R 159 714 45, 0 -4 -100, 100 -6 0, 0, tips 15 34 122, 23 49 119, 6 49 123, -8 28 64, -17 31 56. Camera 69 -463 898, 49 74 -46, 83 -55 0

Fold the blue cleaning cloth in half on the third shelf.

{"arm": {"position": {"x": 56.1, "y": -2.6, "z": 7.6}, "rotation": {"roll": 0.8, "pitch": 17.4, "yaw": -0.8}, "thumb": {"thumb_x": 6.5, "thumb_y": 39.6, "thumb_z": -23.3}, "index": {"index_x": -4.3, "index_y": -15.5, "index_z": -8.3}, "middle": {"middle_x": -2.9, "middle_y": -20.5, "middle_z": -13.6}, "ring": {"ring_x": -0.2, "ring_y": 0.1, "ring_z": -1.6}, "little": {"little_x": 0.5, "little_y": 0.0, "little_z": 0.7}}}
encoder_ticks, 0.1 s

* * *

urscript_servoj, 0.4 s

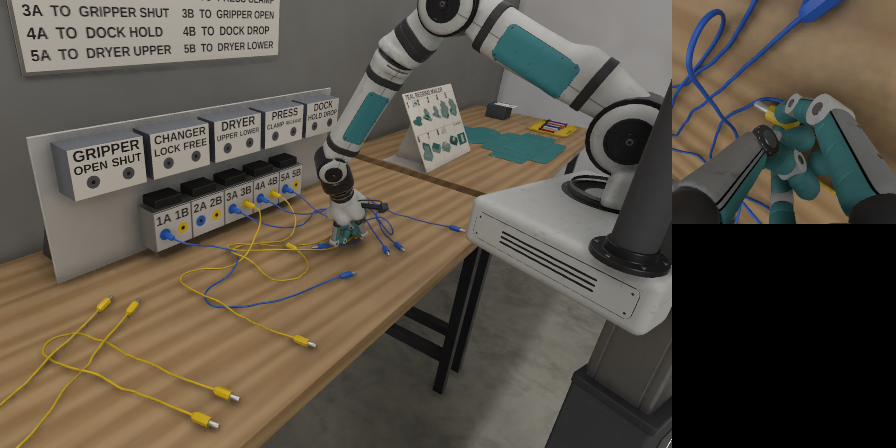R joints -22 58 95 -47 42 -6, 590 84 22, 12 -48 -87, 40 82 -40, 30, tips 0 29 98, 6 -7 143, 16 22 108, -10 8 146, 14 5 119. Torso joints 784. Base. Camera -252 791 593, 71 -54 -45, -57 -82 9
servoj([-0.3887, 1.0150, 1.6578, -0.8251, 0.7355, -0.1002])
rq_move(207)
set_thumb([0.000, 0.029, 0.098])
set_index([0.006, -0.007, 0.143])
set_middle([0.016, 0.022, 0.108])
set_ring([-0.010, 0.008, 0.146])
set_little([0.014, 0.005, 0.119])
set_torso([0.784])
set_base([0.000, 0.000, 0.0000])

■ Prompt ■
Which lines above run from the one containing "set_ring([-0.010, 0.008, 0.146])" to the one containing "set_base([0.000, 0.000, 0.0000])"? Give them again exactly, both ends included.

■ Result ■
set_ring([-0.010, 0.008, 0.146])
set_little([0.014, 0.005, 0.119])
set_torso([0.784])
set_base([0.000, 0.000, 0.0000])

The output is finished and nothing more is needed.